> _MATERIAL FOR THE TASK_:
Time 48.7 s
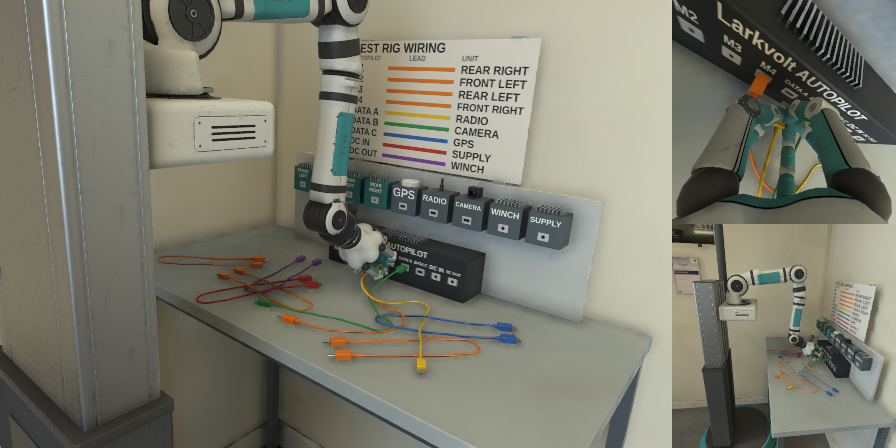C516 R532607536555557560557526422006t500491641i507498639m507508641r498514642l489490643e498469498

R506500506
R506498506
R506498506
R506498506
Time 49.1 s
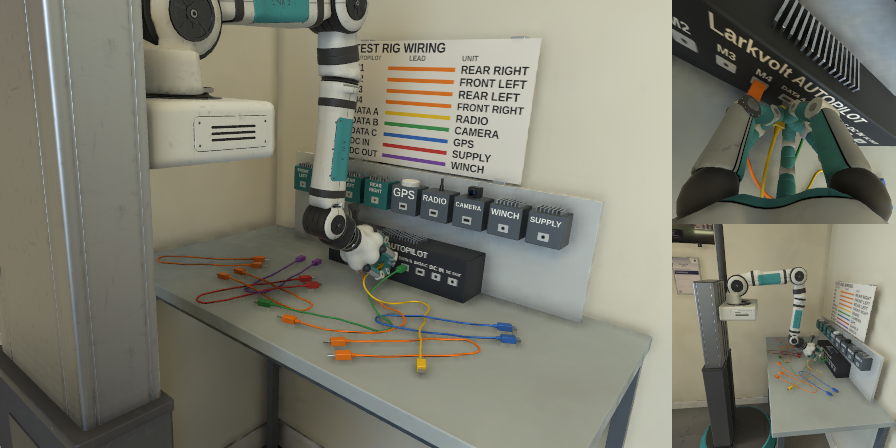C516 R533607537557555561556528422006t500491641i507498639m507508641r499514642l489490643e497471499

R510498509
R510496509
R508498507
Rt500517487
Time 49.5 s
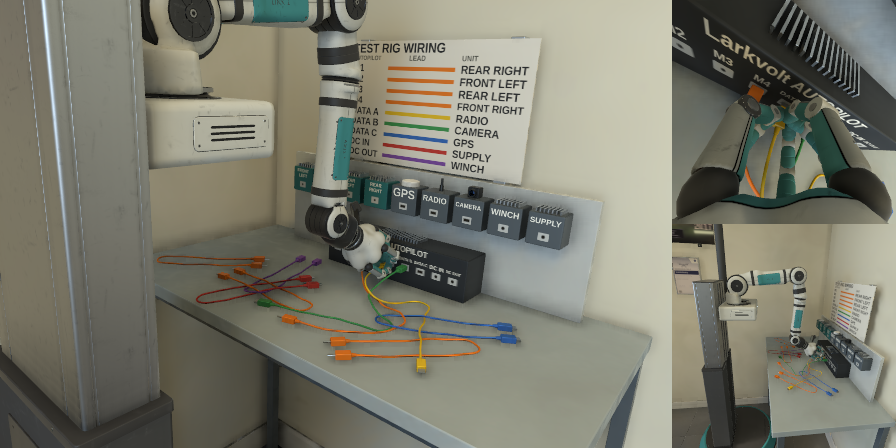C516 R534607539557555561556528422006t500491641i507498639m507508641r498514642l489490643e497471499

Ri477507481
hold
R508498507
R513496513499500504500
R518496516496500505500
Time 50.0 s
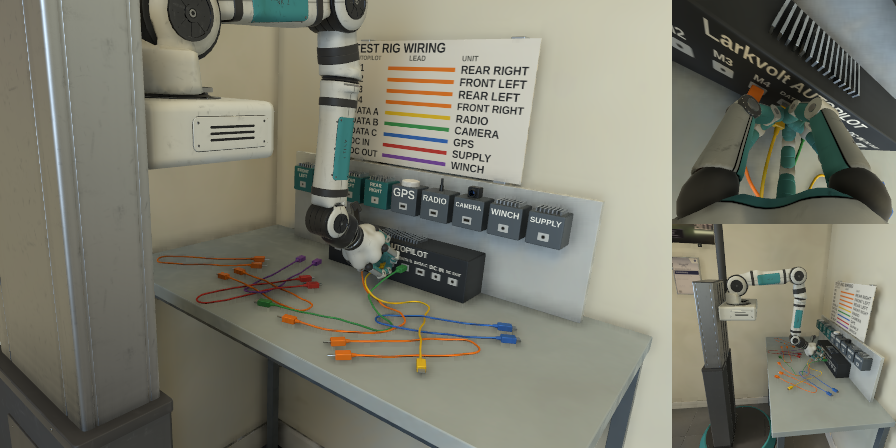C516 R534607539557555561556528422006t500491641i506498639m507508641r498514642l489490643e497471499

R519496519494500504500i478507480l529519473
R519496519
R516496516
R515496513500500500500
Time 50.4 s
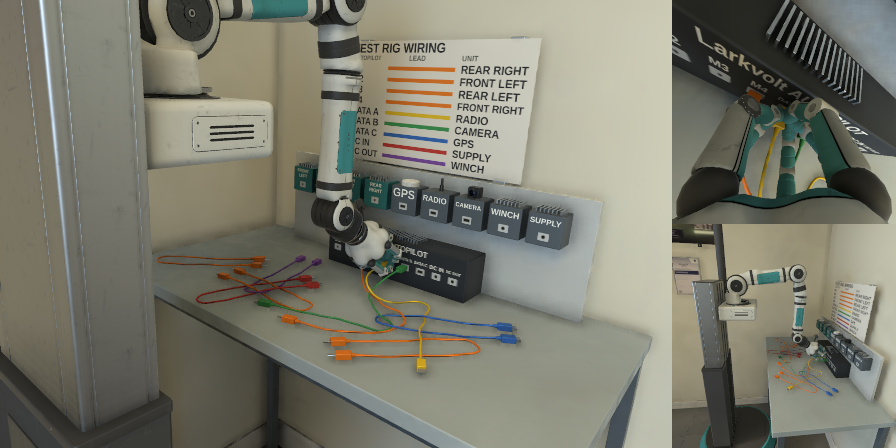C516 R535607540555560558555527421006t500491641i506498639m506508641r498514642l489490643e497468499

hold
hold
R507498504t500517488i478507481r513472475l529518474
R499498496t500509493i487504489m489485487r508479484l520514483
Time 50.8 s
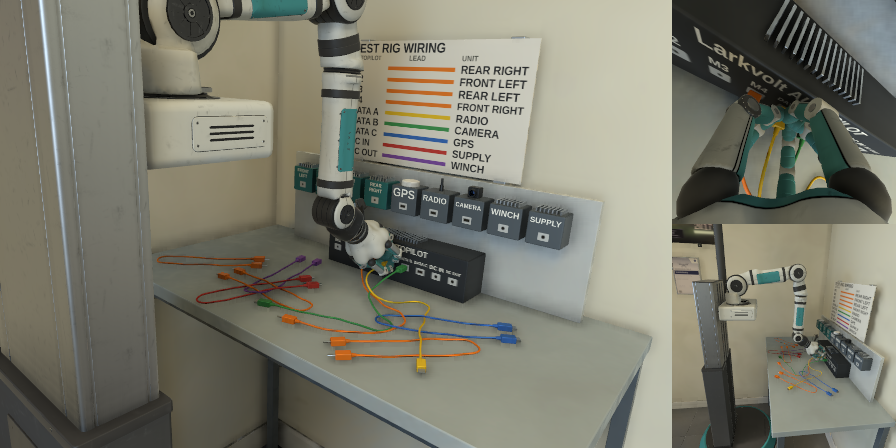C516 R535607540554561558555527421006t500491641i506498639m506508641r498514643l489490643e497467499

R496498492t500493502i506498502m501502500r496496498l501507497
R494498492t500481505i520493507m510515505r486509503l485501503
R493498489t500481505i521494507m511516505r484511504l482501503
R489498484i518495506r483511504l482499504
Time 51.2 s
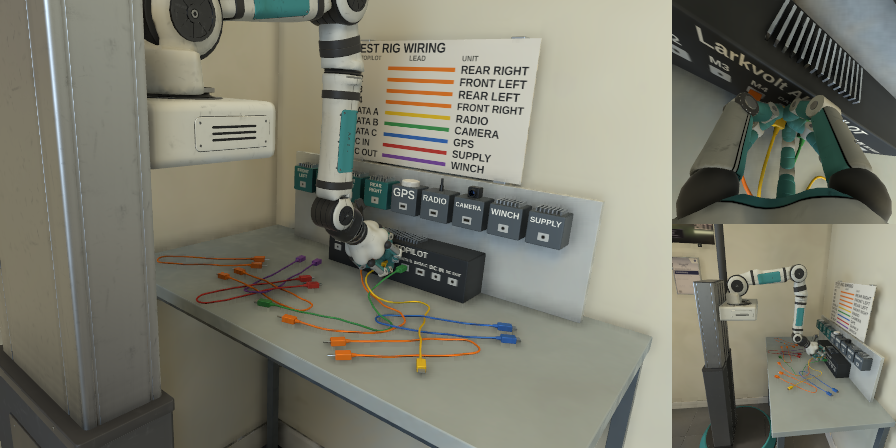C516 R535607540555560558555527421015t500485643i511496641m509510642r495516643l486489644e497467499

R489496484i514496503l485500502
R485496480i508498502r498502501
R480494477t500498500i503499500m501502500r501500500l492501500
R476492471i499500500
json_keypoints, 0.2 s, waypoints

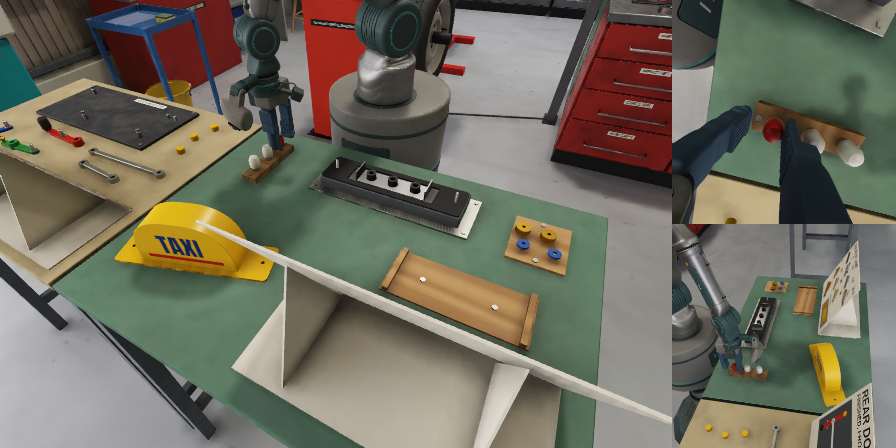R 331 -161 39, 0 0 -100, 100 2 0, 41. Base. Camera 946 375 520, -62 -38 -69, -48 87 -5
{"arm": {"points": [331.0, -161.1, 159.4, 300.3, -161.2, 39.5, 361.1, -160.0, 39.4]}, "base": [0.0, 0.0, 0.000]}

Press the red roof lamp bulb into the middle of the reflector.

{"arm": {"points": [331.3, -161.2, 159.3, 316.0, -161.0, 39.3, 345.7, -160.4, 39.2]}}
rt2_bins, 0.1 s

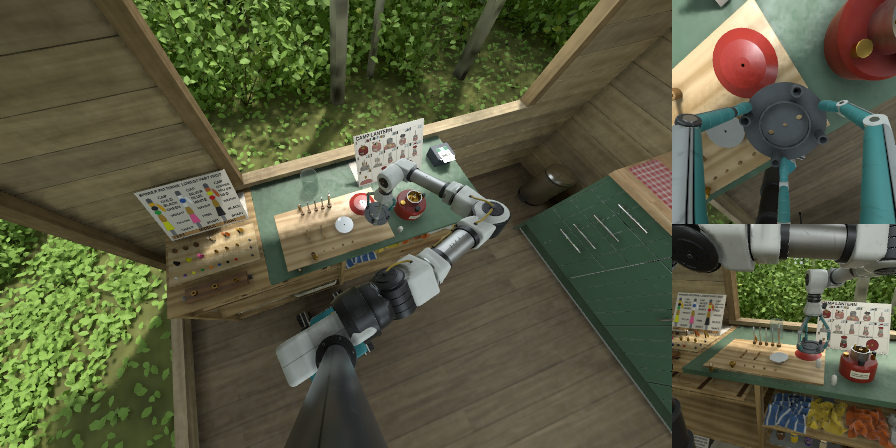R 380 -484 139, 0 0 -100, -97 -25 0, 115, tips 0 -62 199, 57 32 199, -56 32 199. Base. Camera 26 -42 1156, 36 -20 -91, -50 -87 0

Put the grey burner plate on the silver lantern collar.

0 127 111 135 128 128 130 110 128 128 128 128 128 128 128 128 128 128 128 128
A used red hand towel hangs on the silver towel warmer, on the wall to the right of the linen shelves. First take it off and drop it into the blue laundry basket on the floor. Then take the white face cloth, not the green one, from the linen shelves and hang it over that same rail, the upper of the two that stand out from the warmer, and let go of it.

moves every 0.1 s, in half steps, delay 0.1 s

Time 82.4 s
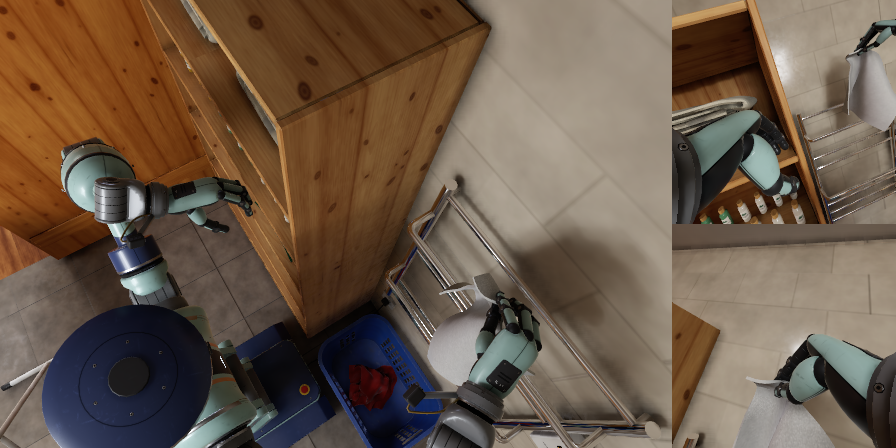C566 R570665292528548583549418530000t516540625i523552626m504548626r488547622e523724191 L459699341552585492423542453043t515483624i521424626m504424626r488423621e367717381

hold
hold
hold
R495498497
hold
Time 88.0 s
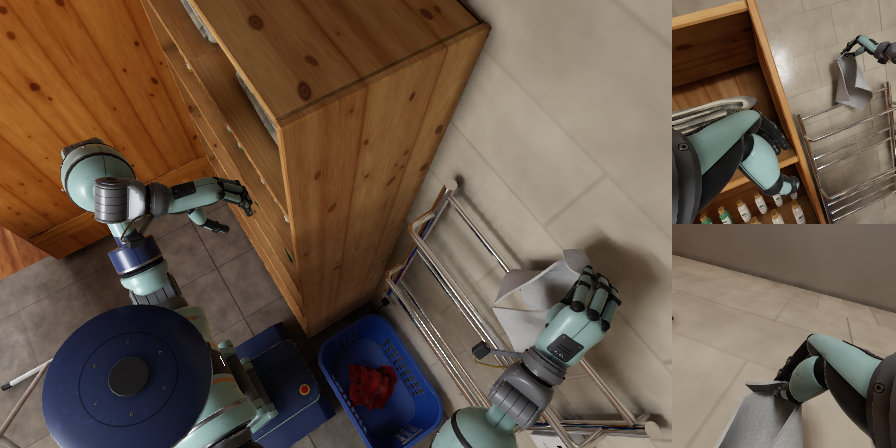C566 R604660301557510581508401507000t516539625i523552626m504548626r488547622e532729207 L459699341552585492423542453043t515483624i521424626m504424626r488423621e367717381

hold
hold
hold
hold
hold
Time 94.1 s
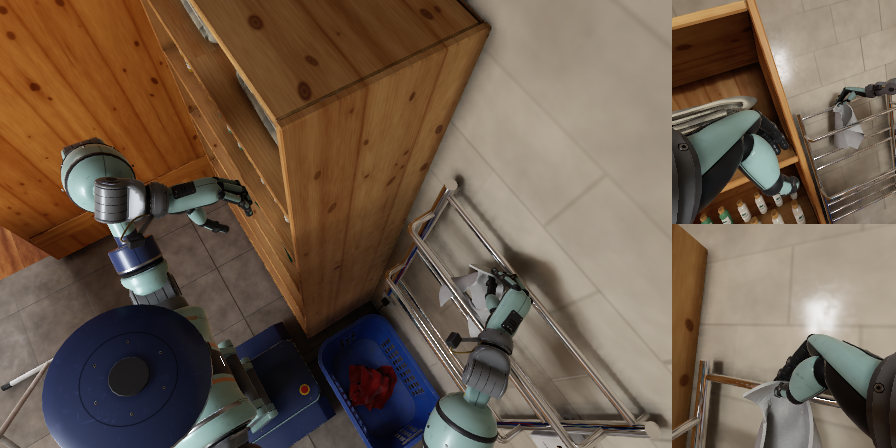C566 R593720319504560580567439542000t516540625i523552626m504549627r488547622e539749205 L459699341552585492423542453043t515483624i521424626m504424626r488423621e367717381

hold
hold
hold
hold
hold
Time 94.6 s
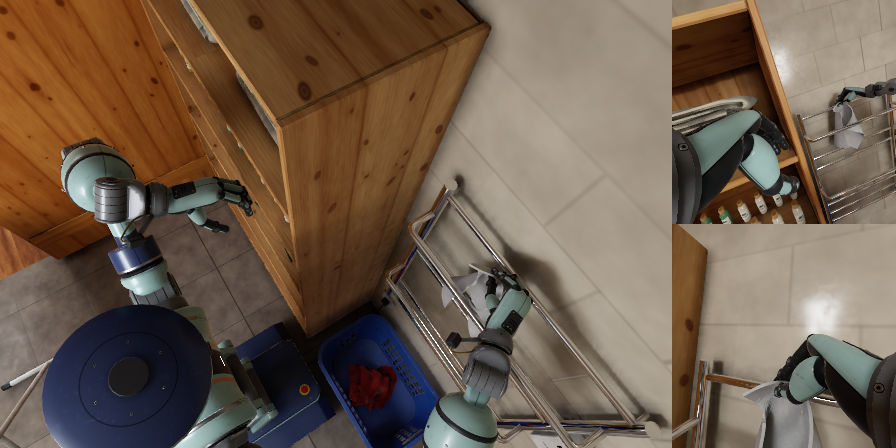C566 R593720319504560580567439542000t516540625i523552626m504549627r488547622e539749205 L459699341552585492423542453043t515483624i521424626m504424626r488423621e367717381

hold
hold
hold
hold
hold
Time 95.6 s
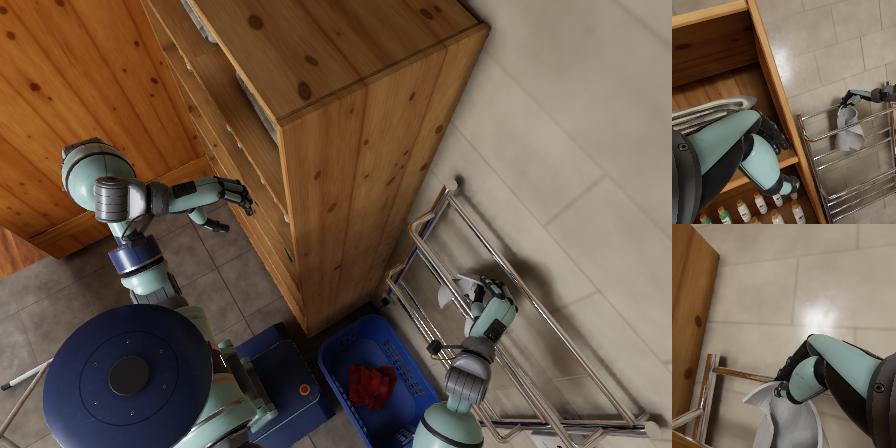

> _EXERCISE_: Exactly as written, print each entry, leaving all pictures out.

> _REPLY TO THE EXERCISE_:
Time 48.7 s
C516 R532607536555557560557526422006t500491641i507498639m507508641r498514642l489490643e498469498

R506500506
R506498506
R506498506
R506498506
Time 49.1 s
C516 R533607537557555561556528422006t500491641i507498639m507508641r499514642l489490643e497471499

R510498509
R510496509
R508498507
Rt500517487
Time 49.5 s
C516 R534607539557555561556528422006t500491641i507498639m507508641r498514642l489490643e497471499

Ri477507481
hold
R508498507
R513496513499500504500
R518496516496500505500
Time 50.0 s
C516 R534607539557555561556528422006t500491641i506498639m507508641r498514642l489490643e497471499

R519496519494500504500i478507480l529519473
R519496519
R516496516
R515496513500500500500
Time 50.4 s
C516 R535607540555560558555527421006t500491641i506498639m506508641r498514642l489490643e497468499

hold
hold
R507498504t500517488i478507481r513472475l529518474
R499498496t500509493i487504489m489485487r508479484l520514483
Time 50.8 s
C516 R535607540554561558555527421006t500491641i506498639m506508641r498514643l489490643e497467499

R496498492t500493502i506498502m501502500r496496498l501507497
R494498492t500481505i520493507m510515505r486509503l485501503
R493498489t500481505i521494507m511516505r484511504l482501503
R489498484i518495506r483511504l482499504
Time 51.2 s
C516 R535607540555560558555527421015t500485643i511496641m509510642r495516643l486489644e497467499

R489496484i514496503l485500502
R485496480i508498502r498502501
R480494477t500498500i503499500m501502500r501500500l492501500
R476492471i499500500
json_keypoints, 0.2 s, waypoints

R 331 -161 39, 0 0 -100, 100 2 0, 41. Base. Camera 946 375 520, -62 -38 -69, -48 87 -5
{"arm": {"points": [331.0, -161.1, 159.4, 300.3, -161.2, 39.5, 361.1, -160.0, 39.4]}, "base": [0.0, 0.0, 0.000]}

Press the red roof lamp bulb into the middle of the reflector.

{"arm": {"points": [331.3, -161.2, 159.3, 316.0, -161.0, 39.3, 345.7, -160.4, 39.2]}}
rt2_bins, 0.1 s

R 380 -484 139, 0 0 -100, -97 -25 0, 115, tips 0 -62 199, 57 32 199, -56 32 199. Base. Camera 26 -42 1156, 36 -20 -91, -50 -87 0

Put the grey burner plate on the silver lantern collar.

0 127 111 135 128 128 130 110 128 128 128 128 128 128 128 128 128 128 128 128
A used red hand towel hangs on the silver towel warmer, on the wall to the right of the linen shelves. First take it off and drop it into the blue laundry basket on the floor. Then take the white face cloth, not the green one, from the linen shelves and hang it over that same rail, the upper of the two that stand out from the warmer, and let go of it.

moves every 0.1 s, in half steps, delay 0.1 s

Time 82.4 s
C566 R570665292528548583549418530000t516540625i523552626m504548626r488547622e523724191 L459699341552585492423542453043t515483624i521424626m504424626r488423621e367717381

hold
hold
hold
R495498497
hold
Time 88.0 s
C566 R604660301557510581508401507000t516539625i523552626m504548626r488547622e532729207 L459699341552585492423542453043t515483624i521424626m504424626r488423621e367717381

hold
hold
hold
hold
hold
Time 94.1 s
C566 R593720319504560580567439542000t516540625i523552626m504549627r488547622e539749205 L459699341552585492423542453043t515483624i521424626m504424626r488423621e367717381

hold
hold
hold
hold
hold
Time 94.6 s
C566 R593720319504560580567439542000t516540625i523552626m504549627r488547622e539749205 L459699341552585492423542453043t515483624i521424626m504424626r488423621e367717381

hold
hold
hold
hold
hold
Time 95.6 s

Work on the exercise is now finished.